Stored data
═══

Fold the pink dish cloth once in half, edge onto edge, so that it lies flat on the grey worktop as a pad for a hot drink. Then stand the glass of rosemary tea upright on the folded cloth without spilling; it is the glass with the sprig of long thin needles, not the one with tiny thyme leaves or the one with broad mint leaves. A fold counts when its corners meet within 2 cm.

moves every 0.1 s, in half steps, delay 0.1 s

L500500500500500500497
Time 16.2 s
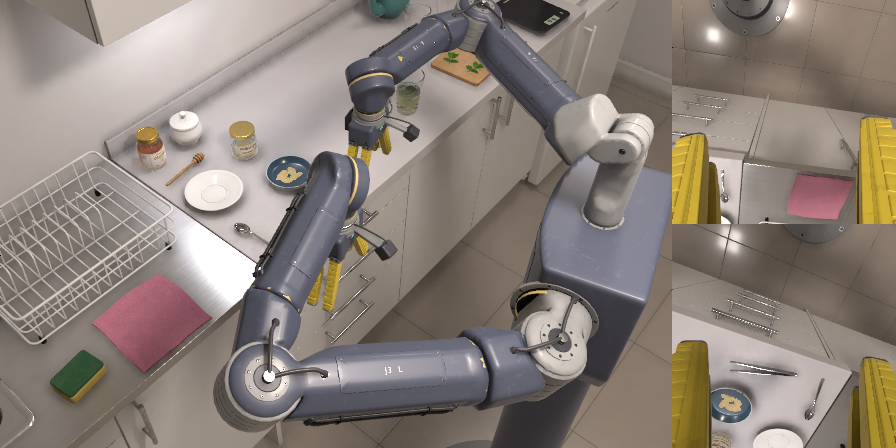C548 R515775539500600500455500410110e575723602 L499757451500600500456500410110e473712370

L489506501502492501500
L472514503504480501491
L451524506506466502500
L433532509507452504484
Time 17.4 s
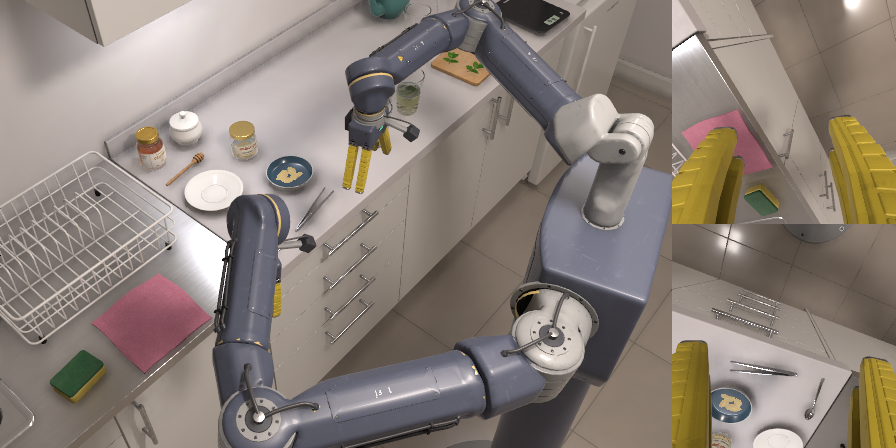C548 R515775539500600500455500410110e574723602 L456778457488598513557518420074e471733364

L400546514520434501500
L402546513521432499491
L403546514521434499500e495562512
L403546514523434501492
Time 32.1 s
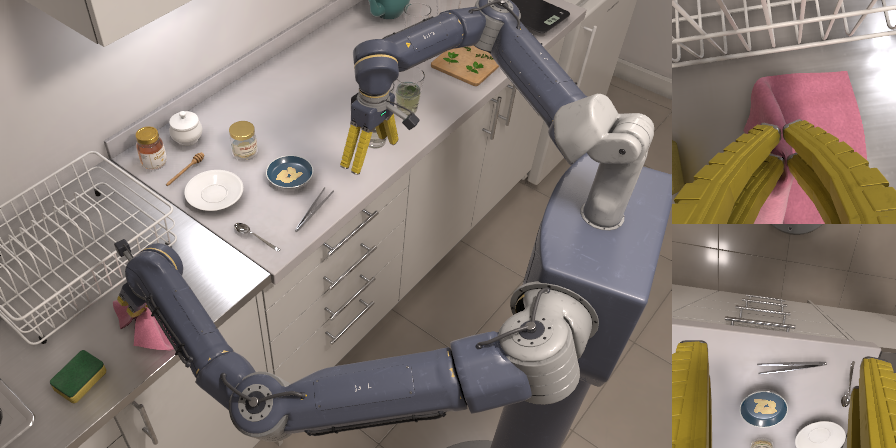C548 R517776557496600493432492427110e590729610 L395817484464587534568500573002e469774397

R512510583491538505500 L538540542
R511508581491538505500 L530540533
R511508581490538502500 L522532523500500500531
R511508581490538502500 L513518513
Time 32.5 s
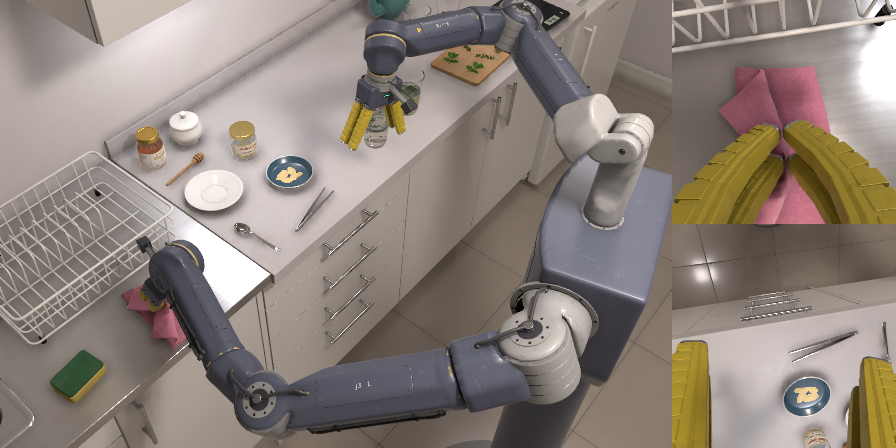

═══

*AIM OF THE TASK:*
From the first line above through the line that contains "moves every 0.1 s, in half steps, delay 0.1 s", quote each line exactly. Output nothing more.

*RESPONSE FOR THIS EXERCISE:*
Fold the pink dish cloth once in half, edge onto edge, so that it lies flat on the grey worktop as a pad for a hot drink. Then stand the glass of rosemary tea upright on the folded cloth without spilling; it is the glass with the sprig of long thin needles, not the one with tiny thyme leaves or the one with broad mint leaves. A fold counts when its corners meet within 2 cm.

moves every 0.1 s, in half steps, delay 0.1 s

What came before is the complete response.